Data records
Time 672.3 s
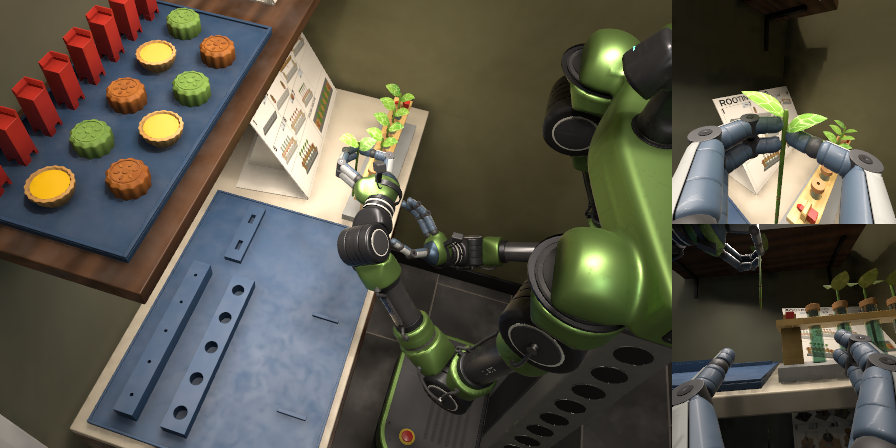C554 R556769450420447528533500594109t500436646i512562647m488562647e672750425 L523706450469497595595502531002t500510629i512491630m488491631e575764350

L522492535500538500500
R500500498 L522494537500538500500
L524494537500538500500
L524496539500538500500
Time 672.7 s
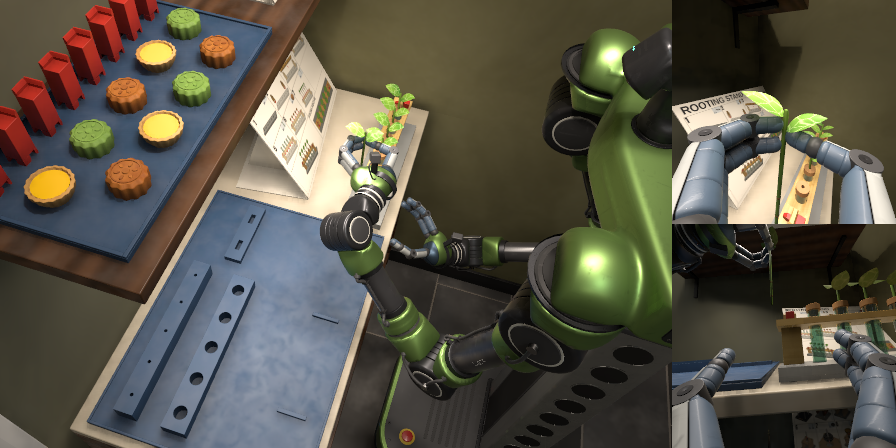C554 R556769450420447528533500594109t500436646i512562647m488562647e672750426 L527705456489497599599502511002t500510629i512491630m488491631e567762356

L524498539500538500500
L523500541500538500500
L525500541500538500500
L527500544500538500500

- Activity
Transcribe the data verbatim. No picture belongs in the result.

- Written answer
Time 672.3 s
C554 R556769450420447528533500594109t500436646i512562647m488562647e672750425 L523706450469497595595502531002t500510629i512491630m488491631e575764350

L522492535500538500500
R500500498 L522494537500538500500
L524494537500538500500
L524496539500538500500
Time 672.7 s
C554 R556769450420447528533500594109t500436646i512562647m488562647e672750426 L527705456489497599599502511002t500510629i512491630m488491631e567762356

L524498539500538500500
L523500541500538500500
L525500541500538500500
L527500544500538500500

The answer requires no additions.